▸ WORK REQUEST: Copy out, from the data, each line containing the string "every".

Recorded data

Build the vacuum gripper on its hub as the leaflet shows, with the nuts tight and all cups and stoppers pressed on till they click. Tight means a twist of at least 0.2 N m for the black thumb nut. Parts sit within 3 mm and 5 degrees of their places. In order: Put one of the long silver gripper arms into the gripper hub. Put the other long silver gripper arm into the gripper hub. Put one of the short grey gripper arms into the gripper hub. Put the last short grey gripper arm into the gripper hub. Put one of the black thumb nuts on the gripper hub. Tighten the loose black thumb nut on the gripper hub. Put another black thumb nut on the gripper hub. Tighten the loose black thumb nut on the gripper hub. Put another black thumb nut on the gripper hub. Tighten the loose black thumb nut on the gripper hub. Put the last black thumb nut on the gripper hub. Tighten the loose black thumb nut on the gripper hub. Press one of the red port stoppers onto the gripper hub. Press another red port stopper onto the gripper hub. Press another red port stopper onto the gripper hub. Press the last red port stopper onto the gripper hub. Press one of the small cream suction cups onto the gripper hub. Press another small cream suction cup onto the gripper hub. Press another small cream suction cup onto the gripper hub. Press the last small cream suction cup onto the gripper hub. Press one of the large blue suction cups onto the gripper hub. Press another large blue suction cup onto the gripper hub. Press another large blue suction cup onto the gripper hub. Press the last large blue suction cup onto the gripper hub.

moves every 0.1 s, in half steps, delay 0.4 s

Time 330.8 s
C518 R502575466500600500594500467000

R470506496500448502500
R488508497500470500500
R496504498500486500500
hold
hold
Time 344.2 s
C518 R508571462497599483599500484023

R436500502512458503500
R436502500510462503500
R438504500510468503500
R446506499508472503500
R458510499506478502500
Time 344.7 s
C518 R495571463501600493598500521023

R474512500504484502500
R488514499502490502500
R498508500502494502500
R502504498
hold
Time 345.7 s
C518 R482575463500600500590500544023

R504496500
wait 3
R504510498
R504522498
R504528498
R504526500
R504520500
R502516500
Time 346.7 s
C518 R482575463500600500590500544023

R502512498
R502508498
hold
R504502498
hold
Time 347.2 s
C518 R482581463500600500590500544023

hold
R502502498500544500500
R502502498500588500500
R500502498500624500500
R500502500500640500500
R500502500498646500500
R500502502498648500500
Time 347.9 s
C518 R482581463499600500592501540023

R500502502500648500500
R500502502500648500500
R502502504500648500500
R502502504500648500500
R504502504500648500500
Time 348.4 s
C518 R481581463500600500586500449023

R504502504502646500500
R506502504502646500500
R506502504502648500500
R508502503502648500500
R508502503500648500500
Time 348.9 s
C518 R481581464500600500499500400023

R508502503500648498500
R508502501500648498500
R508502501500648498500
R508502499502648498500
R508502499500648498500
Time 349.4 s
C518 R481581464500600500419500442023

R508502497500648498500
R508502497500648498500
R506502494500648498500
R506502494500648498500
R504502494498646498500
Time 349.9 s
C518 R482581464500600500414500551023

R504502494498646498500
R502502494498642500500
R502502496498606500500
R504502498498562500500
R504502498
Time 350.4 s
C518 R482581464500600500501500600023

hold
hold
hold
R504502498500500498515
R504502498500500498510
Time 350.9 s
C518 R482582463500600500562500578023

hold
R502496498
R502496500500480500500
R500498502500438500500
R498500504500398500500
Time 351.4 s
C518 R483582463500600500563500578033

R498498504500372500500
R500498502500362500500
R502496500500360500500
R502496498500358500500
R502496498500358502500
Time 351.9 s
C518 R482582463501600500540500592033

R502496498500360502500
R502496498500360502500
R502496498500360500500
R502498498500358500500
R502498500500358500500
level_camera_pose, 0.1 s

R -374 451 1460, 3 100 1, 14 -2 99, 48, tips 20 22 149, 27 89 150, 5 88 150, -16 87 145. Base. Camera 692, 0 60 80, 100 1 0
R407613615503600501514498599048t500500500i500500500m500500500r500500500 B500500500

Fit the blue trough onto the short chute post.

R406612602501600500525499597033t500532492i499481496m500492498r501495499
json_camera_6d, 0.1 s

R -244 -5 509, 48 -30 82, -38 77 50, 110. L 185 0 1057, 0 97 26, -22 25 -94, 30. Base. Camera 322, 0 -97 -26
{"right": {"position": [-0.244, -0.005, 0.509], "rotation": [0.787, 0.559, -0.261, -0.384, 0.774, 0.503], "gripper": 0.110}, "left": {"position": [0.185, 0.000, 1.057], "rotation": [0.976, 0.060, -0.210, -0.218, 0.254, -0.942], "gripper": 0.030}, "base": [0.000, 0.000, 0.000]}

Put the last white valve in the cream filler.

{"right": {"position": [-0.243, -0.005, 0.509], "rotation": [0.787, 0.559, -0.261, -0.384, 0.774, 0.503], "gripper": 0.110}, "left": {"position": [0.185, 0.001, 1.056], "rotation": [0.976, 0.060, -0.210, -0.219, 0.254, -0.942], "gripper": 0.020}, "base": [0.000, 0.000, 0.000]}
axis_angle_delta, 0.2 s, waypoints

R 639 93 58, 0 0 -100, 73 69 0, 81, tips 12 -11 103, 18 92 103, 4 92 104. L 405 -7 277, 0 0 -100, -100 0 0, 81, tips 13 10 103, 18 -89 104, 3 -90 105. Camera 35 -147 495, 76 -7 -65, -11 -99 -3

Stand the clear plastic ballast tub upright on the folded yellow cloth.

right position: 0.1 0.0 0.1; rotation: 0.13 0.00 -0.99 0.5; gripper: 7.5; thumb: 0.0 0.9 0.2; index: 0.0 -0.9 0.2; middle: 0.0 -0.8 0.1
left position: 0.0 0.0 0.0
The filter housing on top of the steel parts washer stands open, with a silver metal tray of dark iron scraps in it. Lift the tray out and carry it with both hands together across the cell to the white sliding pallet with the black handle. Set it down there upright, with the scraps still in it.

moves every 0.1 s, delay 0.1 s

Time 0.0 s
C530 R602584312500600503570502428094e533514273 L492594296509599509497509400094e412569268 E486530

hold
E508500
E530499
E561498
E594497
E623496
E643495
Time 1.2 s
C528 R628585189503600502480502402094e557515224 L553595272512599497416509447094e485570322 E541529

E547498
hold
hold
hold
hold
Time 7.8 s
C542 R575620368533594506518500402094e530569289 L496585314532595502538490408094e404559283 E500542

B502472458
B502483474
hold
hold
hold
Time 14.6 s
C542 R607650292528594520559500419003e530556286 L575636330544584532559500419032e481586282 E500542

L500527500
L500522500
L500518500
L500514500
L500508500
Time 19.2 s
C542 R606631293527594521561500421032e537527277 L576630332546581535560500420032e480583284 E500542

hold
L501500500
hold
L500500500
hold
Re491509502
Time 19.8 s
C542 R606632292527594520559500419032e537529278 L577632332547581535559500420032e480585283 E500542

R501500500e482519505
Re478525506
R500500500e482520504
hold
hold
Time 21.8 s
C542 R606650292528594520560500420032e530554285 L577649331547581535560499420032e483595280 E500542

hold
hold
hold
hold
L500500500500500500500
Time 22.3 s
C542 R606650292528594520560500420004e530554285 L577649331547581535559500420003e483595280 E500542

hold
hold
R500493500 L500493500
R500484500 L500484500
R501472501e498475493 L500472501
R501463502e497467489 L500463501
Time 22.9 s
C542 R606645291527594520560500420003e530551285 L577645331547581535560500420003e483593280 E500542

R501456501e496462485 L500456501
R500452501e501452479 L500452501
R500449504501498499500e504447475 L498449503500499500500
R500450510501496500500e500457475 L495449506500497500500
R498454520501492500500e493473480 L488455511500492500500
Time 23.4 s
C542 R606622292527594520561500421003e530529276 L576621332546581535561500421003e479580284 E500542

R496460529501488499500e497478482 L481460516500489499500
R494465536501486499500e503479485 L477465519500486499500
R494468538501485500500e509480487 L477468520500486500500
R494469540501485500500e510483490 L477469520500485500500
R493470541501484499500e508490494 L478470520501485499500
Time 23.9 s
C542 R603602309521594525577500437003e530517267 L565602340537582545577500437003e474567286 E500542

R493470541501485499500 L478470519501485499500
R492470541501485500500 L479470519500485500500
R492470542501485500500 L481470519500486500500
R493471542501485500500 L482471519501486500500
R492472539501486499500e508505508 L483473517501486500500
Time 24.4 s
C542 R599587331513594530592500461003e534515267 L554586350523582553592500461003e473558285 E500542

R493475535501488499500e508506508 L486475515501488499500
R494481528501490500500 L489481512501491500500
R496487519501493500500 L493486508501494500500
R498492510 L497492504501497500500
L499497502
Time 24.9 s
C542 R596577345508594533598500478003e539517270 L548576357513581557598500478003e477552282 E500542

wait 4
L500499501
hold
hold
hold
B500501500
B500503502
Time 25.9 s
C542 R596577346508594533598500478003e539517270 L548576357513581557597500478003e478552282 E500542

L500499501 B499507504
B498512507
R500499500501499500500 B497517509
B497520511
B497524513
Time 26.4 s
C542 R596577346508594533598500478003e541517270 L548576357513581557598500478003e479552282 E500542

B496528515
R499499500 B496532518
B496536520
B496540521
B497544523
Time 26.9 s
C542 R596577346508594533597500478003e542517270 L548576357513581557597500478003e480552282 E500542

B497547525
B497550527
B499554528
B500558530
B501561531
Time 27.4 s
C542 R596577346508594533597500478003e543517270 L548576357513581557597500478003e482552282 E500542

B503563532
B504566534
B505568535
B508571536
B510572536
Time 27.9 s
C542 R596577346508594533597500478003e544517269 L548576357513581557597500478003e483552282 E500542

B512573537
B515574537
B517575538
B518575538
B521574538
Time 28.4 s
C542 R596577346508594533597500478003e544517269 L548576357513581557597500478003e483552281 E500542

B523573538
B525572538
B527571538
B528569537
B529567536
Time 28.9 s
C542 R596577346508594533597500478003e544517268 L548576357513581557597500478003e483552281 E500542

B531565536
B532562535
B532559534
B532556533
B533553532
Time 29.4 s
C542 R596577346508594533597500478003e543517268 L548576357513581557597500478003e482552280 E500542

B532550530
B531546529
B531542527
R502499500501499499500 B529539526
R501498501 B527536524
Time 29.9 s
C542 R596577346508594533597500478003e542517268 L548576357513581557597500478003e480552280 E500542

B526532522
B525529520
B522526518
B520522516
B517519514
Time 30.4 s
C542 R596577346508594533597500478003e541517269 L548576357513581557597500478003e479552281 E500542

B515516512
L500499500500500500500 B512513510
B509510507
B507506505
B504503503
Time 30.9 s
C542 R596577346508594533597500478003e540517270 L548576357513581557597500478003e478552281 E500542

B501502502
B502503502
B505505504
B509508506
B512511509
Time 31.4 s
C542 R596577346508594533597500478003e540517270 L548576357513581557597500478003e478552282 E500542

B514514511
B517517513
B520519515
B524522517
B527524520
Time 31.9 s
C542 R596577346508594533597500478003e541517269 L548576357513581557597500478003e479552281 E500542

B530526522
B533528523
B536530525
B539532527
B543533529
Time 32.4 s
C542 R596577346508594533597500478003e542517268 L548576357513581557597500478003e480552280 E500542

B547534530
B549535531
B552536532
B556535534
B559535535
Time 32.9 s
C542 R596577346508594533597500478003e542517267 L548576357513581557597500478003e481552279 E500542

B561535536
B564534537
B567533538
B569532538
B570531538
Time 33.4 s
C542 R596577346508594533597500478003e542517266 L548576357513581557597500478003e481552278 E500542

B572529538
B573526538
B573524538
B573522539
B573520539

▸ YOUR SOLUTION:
moves every 0.1 s, in half steps, delay 0.4 s
moves every 0.1 s, delay 0.1 s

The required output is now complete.